3)这个benchmark是怎么组织,构建起来的呢?很好奇
首先,利用Github的搜索API,来搜索项目:
A. Scraping Public GitHub Projects
Due to our familiarity with GitHub’s Search API, we chose to exclusively search for projects within GitHub for Defexts’ initial version
其次,搜索潜在的修复bug的程序提交(commits):(这个我有点懂,就是每次commit的时候,会写bug fix之类的comment,这样的话还是很好分辨的对吧。)
B. Searching for Potentially Bug-fixing Project Commits
In total, we extracted 49,982 buggy commits from 93,321 Kotlin projects and 26,438 buggy commits from 43,576 Groovy projects based on this search criteria (see Table I).
最后呢,就是验证补丁啦:
C. Verifying Patches
Thus, commits incompatible with JDK 1.8, Gradle 4.8, Maven 3.3.9, or utilizing other build systems were automatically excluded from Defexts.
- Automated Patch Verification
- Manually Removing False Positive Patches
With our best efforts, all entries within our final dataset contain a failing test suite at PC−1 and exhibit a fully passing test suite at PC.
如上,这个挺厉害的。就是在找补丁的时候,选出一个子集这种,然后从PC1到PC,必须是fail to pass。大概是这样的。不是fail-pass类型的commits全部被舍掉。 我好像懂了:PC-1就是缺陷程序,PC就是补丁程序。
看了之后,感觉做benchmark还是有方法的,没有想象的那种无法完成的难度。
但是呢,在此过程也要做很多取舍,详见作者文章。
1)看到了第三作者 Lingming Zhang 的research interest:
Software Engineering, in particular: Test Generation, Regression Testing, Mutation Testing, Automated Debugging, Program Transformation and Analysis.
Formal Methods and Programming Languages, in particular: Symbolic Execution, Model Checking, Dynamic Invariant Inference, First-Order Logic, and Points-to Analysis.
如上,大概是:
软件工程,尤其是:测试生成,回归测试,变异测试,自动修复,程序转换,程序分析。
形式化方法和程序语言,尤其是:符号执行,模型检验,动态不变时推理,一阶逻辑,指向分析。

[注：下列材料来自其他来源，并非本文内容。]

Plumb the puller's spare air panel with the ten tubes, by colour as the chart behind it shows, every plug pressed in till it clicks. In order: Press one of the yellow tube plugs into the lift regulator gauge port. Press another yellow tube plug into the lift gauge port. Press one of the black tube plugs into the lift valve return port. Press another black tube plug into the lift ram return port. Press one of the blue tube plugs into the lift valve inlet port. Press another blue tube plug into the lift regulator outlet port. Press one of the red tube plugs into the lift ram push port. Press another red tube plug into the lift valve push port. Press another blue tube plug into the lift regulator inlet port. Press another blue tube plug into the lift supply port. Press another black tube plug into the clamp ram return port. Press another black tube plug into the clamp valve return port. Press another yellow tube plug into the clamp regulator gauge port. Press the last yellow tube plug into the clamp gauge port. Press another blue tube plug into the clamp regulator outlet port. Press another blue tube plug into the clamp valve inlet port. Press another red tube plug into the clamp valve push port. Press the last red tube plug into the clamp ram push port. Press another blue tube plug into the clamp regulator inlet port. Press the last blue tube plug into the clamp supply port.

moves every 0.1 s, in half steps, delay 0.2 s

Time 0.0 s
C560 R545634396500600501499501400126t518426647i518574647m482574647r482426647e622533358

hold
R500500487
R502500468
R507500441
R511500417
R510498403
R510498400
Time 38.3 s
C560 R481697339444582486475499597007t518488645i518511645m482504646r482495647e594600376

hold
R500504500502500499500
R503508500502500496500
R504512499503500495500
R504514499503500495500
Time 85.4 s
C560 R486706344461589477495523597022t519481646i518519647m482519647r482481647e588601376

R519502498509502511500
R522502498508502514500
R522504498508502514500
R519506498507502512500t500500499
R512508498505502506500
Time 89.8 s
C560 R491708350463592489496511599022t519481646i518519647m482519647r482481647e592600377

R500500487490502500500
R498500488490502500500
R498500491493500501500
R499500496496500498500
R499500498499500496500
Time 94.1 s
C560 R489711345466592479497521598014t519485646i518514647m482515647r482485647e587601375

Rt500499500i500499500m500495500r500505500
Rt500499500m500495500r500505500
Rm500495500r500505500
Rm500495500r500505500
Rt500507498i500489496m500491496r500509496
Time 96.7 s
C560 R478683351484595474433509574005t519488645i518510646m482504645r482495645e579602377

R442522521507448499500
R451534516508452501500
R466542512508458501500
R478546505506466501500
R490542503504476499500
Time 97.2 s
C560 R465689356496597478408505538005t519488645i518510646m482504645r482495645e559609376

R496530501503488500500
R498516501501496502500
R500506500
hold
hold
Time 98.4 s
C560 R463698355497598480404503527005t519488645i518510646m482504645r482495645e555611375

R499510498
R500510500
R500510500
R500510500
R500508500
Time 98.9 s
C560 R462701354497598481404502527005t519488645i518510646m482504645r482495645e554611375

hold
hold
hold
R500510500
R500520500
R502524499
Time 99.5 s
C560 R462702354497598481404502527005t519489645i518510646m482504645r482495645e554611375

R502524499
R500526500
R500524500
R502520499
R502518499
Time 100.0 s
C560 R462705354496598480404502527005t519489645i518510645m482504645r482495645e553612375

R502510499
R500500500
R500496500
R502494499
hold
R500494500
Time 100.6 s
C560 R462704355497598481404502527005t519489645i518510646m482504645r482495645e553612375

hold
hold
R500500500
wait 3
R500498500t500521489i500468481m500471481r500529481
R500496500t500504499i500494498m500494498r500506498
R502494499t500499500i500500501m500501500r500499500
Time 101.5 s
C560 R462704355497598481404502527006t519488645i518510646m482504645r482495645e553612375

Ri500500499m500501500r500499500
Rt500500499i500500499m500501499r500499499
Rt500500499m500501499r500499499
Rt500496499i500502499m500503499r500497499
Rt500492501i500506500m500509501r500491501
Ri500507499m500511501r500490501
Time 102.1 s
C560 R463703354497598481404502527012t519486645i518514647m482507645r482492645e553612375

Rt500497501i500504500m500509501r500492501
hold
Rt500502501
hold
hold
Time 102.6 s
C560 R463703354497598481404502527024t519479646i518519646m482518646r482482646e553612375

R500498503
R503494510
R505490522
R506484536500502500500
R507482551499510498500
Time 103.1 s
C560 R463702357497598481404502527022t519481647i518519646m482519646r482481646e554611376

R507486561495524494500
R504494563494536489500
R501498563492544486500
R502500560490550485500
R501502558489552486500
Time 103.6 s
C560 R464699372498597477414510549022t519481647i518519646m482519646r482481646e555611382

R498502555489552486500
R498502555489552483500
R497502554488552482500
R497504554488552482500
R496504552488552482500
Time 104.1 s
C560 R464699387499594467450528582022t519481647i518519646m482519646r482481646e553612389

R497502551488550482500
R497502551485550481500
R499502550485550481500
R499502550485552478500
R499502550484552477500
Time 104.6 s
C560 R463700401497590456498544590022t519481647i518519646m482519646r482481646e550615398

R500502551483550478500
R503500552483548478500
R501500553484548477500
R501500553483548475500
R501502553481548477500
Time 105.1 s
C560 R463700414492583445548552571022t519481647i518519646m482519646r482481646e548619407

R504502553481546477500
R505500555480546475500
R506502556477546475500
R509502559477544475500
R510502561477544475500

感觉自己好像要学的东西都在这里了,顺便感觉自己的基础很差。
此外,CVE方面的论文应该着重看看了,不然没时间了,假期要结束了,不能再看这些软件测试的文章了。
2)文章写得确实很有水平:
Thus, the creation and widespread usage of bug datasets for other popular modern JVM (Java Virtual Machine) programming languages serve to provide vital resources for software engineering research.
这么一下,重要性瞬间突出。
3)文章创新性还是有的,未来还要考虑Scala语言,很有意思。
4)看了摘要,感觉现在的benchmark领域竞争也不容易啊,
总之,什么都不容易,但是什么都可以做。没有说是不能做的。